2. Once we know which pages we have to analyze, we can start searching links. This is achieved with the link-search-pattern and link-attribute properties. The search pattern can…

… either make a text-search (expreg, replace, self strategies).
… or analyze the DOM document of the HTML page (ID, class, XPath, CSS query strategies). In this case, the search pattern helps to find a HTML element and the link-attribute selects which HTML attribute consider.

3. Once download links have been found, we can consider the file name that will be used to save the target file. By default, it is deduced from the download URL, but for DOM-based strategies, it can also be retrieved from another HTML attribute. As an example, if one used the XPath strategy to find img elements, the download link can be retrieved with the src attribute and the file name from the alt (or title) attribute.

4. Eventually, between all these stages, it is possible to use interceptors. Interceptors can rewrite information by replacing parts of it. An interceptor can:

… update where to search download links.
… rewrite download links before they are stored.
… fix the target file name.

Therefore, defining a dictionary item just specifies a sequential processing workflow that starts with the analysis of the current web page and leads to downloading files.

We can summarize it with the diagram below.

Diagram showing the different stages

Everytime this extension is used, all the dictionary rules are applied on the page. It can be used to retrieve any kind of file (even if the official dictionary focuses on images and media files). This dictionary is defined in a XML file, as shown in the previous section. You will find below more details about the different properties it can contain.

Domain

Simple Domains

The domain is the one of the links we want to discover and explore.
As an example, if you want to explore links that point to http://toto.net, the domain name is toto.net.

<domain>toto.net</domain>

When you define a domain, HG ++ will consider all the links with http, https, www. prefixes, as well as sub-domains. The value of a domain is a text. Not a regular expression.

Specific Rule (not restricted to any domain)

If the rule definition targets a tool that can appear on several web sites, you can use the _$ANY$_ value.

<domain>_$ANY$_</domain>

This is what the Coppermine uses in the default catalog. Many web sites run such a gallery system. The Coppermine rule indicates we should apply it to every web site, not for a single domain. When a web page is analyzed, the _$ANY$_ value means we use the host name of the current page.

If we keep the Coppermine example, let’s imagine we have such a gallery hosted on toto.net.

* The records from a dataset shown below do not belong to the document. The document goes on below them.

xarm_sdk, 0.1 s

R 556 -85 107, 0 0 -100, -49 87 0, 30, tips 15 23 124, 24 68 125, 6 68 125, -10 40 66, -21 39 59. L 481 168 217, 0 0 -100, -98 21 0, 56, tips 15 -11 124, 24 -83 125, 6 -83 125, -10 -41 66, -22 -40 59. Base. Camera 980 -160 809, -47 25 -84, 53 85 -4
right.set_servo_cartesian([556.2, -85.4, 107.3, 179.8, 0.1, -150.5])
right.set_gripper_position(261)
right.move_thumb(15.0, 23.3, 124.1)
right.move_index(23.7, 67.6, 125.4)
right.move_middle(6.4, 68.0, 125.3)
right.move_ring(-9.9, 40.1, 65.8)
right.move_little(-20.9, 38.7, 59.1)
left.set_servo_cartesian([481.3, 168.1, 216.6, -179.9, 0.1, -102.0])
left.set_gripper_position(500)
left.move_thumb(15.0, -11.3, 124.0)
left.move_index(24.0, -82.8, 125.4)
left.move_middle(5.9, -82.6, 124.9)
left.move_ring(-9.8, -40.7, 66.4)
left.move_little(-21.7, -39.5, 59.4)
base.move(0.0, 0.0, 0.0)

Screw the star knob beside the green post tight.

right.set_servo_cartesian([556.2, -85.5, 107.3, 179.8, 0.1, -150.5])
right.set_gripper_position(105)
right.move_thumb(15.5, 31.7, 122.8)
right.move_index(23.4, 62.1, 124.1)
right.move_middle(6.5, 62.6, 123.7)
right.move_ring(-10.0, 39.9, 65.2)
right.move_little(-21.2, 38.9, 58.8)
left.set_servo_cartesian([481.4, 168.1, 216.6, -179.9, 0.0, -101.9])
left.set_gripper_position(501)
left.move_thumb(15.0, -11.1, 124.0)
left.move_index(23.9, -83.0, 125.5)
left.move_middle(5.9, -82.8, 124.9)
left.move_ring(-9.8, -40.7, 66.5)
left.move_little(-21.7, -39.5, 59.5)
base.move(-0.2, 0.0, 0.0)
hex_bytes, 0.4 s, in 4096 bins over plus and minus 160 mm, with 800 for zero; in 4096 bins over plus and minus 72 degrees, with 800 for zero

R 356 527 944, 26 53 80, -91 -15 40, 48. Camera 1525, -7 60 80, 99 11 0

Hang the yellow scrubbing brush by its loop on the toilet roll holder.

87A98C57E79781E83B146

If we visit this web site, IHG ++ will find all the media hosted on toto.net by using the Coppermine rule. But if somewhere in the page, there is a reference to another Coppermine gallery (e.g. a link to other-web-site.com), then it will be skipped.

The _$ANY$_ value applies to a several domains.
But within the scope of a single page, it will only apply to this domain.

Regular Expressions for Domain

It is possible to use a regular expression for domains.
But you have to use a domain-pattern mark-up instead.

<domain-pattern>toto\d+\.net</domain-pattern>
<!--
This example will match all the derivating domains that end with an integer:
toto1, toto2, toto24, toto548, etc.
-->

Just like for a domain, http, https, www. prefixes and sub-domains will be managed automatically. Unlike the _$ANY$_ value, this rule will accept any link that matches the domain pattern, no matter what is the current web page.

Path Pattern

The path pattern helps to find what to explore on a given domain.
It accepts 2 kinds of values.

Find Links to Explore

This includes the case where you want to find pages to explore from the current one. In this situation, the path pattern must be a regular expression. Basically, when you visit a web page and activates Host Grabber, it analyzes the source code. All the text parts that match the domain and path pattern will be kept for further analysis.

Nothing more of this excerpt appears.